Simmered Hijiki Nimono

Hijiki is a dried sea vegetable that is always in our pantry. Simmered with some vegetables in a sweet soy broth it is a staple dish in our house, both on the table, and in obento. In this photo I used what we had in the house at the time, celery and carrots. But, other vegetables that are great in this dish include gobo, renkon, simmered soy beans, and pea pods.

30 grams hijiki
2 slices abura-age (thin, deep-fried tofu)
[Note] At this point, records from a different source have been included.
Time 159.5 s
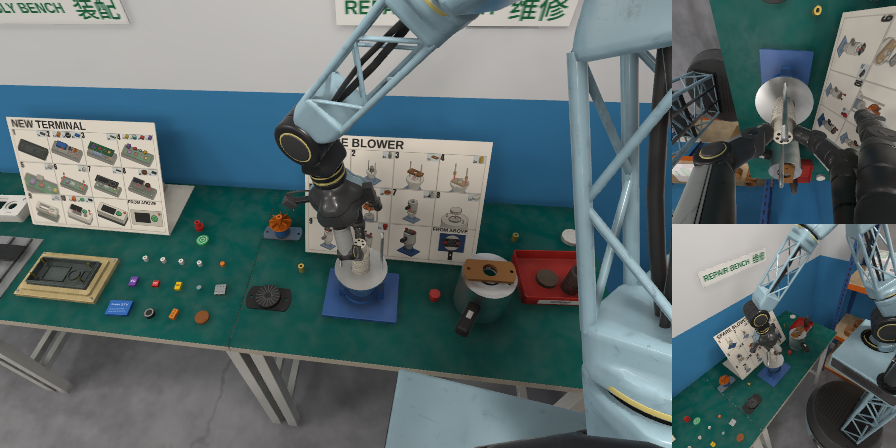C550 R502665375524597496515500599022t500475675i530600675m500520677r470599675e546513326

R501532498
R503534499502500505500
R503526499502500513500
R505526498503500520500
roughtly 100 grams each of julienned or thinly sliced vegetables:
carrots
celery
gobo
renkon
pea pods

or simmered soybeans

broth:
2 Tbsp. sake
1 Tbsp. sugar
2 Tbsp. soy sauce
2 Tbsp. mirin
salt to taste

Rehydrate the hijiki in water for 5 minutes. Then quickly blanch in boiling water and strain. The abura-age also needs to be blanched in boiling water to rid it of excess oil then sliced into julienne strips. Best to cut it in half once lengthwise before julienning.

In a saute pan simmer the hijiki and any vegetables (except for the pea pods) and cook until the vegetables start to soften. Then add the sake, sugar, soy sauce, mirin, and salt to taste to the pan. Put a lid on the pan and simmer for about ten minutes or until the vegetables are cooked. Be careful to watch the pan so that the sauce does not evaporate completely. Add the pea pods and cook for one to two minutes.

Serve at room temperature. Will keep in the fridge for about five days.